GSA 2020 Connects Online

Paper No. 201-4
Presentation Time: 2:20 PM

REDUCING UNCERTAINTIES IN ZR-IN-RUTILE THERMOMETRY (Invited Presentation)


KOHN, Matthew J.1, HARVEY, Kayleigh M.2 and KERSWELL, Buchanan1, (1)Department of Geosciences, Boise State University, 1910 University Drive, Boise, ID 83725-1535, (2)Department of Geology, University of Maryland College Park, 8000 Regents Dr, College Park, MD 20742; Department of Earth and Environmental Sciences, Boston College, 140 Commonwealth Avenue, Chestnut Hill, MA 02467

The Zr-in-rutile thermometer (ZiR) enjoys widespread use, but the effects of different sources of uncertainties in calculated temperatures have not been fully assessed. In addition to calibration uncertainties, variations in Zr concentrations within and among rutile grains raise questions of how to identify composition(s) to use for thermometry. Here we assess temperature uncertainties in the context of new ZiR calibrations (Kohn, 2020; Am Min) and natural Zr variability, and present a method to identify distinct populations of rutile compositions that may be interpreted petrologically and used for more precise ZiR calculations.

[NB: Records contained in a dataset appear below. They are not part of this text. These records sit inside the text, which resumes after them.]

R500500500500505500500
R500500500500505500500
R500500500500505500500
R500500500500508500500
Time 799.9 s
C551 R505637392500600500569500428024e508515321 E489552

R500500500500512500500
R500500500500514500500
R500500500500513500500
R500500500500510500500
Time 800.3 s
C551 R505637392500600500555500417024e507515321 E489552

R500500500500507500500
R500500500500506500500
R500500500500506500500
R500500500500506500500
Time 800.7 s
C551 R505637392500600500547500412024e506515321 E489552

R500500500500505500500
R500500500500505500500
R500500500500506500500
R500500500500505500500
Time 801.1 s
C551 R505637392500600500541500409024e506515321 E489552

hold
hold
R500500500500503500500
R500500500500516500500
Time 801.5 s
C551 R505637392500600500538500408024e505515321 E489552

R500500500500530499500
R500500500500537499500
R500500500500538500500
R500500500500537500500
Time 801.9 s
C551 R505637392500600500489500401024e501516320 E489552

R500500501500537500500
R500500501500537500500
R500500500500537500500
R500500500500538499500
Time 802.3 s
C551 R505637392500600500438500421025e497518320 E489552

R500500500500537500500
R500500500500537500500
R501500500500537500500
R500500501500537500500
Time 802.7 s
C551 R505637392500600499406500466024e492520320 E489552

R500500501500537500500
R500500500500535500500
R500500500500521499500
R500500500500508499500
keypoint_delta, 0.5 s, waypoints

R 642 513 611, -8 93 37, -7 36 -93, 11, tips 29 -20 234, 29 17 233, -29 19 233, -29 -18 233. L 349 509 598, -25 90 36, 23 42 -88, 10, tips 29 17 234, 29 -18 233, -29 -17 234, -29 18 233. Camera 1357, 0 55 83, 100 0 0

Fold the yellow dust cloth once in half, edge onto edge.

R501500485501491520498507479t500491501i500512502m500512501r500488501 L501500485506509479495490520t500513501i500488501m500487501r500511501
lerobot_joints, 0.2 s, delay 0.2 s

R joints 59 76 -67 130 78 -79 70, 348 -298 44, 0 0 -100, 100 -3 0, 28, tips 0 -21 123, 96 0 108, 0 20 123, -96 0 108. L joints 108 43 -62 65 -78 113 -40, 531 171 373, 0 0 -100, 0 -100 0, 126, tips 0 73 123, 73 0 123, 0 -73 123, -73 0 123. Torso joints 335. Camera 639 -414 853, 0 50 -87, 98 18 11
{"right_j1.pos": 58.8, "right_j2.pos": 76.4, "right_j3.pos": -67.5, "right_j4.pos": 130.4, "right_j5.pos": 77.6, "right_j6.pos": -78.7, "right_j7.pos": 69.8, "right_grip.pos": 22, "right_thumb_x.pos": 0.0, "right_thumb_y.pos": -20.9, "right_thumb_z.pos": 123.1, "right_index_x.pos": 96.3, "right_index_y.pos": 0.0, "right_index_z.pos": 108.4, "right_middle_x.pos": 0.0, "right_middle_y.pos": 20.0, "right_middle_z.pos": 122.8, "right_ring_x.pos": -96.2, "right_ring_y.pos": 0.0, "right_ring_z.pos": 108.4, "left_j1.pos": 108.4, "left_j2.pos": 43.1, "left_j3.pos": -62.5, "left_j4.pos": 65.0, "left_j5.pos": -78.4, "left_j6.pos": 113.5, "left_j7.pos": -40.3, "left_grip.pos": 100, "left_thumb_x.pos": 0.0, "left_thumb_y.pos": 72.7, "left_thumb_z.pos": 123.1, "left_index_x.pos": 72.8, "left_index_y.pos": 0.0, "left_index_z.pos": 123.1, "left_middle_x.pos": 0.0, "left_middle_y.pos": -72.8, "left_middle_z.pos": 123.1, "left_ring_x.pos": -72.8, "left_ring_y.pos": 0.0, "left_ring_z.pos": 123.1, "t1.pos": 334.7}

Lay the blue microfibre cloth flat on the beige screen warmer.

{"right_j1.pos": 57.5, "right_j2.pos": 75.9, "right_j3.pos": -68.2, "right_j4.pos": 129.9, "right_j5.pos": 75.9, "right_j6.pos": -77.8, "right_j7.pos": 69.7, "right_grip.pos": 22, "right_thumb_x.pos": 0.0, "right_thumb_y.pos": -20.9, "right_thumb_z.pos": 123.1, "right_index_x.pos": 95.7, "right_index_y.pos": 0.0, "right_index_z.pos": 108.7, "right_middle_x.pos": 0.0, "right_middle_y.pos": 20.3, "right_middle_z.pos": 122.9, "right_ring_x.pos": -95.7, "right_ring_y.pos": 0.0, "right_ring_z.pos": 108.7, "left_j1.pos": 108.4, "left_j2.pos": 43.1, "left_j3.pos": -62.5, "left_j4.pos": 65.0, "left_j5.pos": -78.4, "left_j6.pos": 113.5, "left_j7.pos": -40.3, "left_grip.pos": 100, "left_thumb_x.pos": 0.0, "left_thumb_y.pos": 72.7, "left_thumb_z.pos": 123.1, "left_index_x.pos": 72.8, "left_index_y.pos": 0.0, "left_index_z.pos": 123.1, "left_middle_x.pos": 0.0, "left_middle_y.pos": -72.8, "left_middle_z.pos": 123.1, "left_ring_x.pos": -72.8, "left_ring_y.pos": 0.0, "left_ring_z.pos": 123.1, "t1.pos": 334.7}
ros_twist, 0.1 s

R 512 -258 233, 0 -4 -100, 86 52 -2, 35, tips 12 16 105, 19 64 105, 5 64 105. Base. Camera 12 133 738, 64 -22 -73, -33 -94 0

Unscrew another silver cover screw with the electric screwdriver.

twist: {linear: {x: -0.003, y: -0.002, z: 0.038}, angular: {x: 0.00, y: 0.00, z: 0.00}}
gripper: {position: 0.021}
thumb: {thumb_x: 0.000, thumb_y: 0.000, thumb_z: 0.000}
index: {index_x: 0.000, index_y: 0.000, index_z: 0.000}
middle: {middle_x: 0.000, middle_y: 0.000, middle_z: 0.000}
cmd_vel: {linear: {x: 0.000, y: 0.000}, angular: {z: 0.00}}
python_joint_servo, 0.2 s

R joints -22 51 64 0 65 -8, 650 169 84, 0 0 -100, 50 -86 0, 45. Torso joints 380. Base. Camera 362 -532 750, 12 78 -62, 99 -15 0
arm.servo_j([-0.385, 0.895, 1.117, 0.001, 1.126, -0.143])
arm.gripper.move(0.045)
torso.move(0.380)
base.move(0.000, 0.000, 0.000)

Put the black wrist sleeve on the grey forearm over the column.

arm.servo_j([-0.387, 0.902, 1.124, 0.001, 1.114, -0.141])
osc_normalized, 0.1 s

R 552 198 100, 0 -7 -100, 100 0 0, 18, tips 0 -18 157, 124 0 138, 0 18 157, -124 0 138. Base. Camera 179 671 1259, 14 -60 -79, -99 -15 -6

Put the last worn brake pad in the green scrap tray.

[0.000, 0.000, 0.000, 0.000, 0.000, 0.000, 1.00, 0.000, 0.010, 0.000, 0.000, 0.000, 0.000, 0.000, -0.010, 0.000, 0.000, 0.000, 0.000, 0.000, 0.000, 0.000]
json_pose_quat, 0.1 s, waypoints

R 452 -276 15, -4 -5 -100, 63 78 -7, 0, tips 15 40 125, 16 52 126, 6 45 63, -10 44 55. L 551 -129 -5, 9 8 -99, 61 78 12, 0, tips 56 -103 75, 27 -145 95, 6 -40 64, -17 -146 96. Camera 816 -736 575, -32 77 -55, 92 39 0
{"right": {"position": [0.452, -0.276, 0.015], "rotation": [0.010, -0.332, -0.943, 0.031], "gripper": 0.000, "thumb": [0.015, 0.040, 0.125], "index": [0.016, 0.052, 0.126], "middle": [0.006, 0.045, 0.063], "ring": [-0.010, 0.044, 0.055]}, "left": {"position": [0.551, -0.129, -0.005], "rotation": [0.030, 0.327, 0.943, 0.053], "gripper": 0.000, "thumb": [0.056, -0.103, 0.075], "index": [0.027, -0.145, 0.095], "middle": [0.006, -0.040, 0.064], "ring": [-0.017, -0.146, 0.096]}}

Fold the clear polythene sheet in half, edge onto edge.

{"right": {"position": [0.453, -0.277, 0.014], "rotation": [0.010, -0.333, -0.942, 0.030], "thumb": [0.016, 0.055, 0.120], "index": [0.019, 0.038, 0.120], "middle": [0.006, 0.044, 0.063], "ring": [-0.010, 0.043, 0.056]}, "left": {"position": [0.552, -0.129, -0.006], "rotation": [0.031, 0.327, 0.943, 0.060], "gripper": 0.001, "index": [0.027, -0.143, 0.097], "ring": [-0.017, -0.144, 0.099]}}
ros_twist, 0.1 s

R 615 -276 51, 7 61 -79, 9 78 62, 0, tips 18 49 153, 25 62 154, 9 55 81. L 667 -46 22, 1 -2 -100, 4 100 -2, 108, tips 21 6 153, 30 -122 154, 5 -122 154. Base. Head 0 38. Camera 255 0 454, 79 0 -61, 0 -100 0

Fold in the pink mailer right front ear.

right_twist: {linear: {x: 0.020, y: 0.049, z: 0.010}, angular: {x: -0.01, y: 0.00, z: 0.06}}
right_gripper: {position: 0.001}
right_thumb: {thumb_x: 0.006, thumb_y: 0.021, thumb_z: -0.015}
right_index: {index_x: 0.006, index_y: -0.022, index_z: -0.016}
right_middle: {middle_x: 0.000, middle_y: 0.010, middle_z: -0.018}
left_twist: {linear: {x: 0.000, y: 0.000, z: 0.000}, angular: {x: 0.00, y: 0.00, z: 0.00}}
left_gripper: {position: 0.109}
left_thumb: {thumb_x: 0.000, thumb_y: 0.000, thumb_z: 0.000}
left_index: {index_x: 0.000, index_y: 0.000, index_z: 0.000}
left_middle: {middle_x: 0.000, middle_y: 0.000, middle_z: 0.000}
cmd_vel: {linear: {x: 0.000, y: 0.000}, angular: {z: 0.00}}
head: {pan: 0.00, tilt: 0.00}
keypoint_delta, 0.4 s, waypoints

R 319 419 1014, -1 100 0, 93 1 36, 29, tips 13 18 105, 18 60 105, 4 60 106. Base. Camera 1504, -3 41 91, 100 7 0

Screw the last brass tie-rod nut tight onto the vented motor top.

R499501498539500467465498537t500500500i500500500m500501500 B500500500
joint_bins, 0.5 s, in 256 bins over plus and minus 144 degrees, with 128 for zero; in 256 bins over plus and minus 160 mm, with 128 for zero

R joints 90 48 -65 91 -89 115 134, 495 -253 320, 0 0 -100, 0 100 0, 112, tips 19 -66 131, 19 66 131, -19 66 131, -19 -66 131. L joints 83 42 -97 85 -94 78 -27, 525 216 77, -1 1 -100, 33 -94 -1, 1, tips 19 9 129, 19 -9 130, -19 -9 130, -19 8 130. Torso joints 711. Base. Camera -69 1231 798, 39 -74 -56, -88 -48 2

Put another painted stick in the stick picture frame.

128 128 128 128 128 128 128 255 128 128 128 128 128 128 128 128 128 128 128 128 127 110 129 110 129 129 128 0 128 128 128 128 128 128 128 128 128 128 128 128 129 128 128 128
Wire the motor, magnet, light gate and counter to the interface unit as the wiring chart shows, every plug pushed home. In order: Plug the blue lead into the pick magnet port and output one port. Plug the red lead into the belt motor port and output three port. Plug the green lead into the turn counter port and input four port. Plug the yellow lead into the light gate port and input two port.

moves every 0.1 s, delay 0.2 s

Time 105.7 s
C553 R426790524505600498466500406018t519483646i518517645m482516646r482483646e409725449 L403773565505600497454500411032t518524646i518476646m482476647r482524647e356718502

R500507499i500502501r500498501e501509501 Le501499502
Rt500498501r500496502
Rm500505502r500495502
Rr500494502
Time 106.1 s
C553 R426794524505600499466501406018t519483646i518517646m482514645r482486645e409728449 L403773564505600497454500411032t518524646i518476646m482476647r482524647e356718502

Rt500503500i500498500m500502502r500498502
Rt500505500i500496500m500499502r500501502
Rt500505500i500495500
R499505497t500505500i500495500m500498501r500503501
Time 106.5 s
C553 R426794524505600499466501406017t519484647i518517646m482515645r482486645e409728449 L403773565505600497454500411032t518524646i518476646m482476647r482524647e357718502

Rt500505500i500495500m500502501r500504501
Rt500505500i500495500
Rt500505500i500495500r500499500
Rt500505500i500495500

New ZiR calibrations have propagated temperature uncertainties of ±20-30 °C (2σ) for an experimental-only dataset calibration, and ±10-15 °C (2σ) for a combined experimental and natural dataset. However, for rocks, how do we choose which rutile composition(s) to use for thermometry? Compositional criteria must be founded on rock-specific petrologic models of rutile stability and compositional equilibration and reequilibration. Nonetheless, many models assume that the maximum Zr concentration likely corresponds most closely with the peak of metamorphism. As discussed by Penniston-Dorland et al. (2018, EPSL), use of either an average of all data or a single highest-Zr measurement will introduce bias. Rather, their “mean-max method” uses either the average of the 4 highest concentrations (if they are each compositionally distinct), or a population of statistically indistinguishable high-Zr concentrations. To help identify single distinct populations from the total distribution of Zr concentrations in rutile, we have applied the generic IsoPlotR function Peakfit (Vermeesch, 2018, Geosci Front; analogous to the Unmix routine in IsoPlot, Ludwig, 2012, Berkeley Geochron) to identify distinct sub-populations, their mean values, and their corresponding standard errors. Applying Peakfit to rutile data can readily resolve a set of analytically indistinguishable high-Zr concentrations, in some cases yielding precisions as small as ±5 °C. Peakfit can be applied to any 1-D dataset, e.g., to identify maximum inclusion pressures from measurements of Raman spectra to calculate maximum entrapment pressures, minimum zircon U-Pb ages to identify likely eruption ages, etc.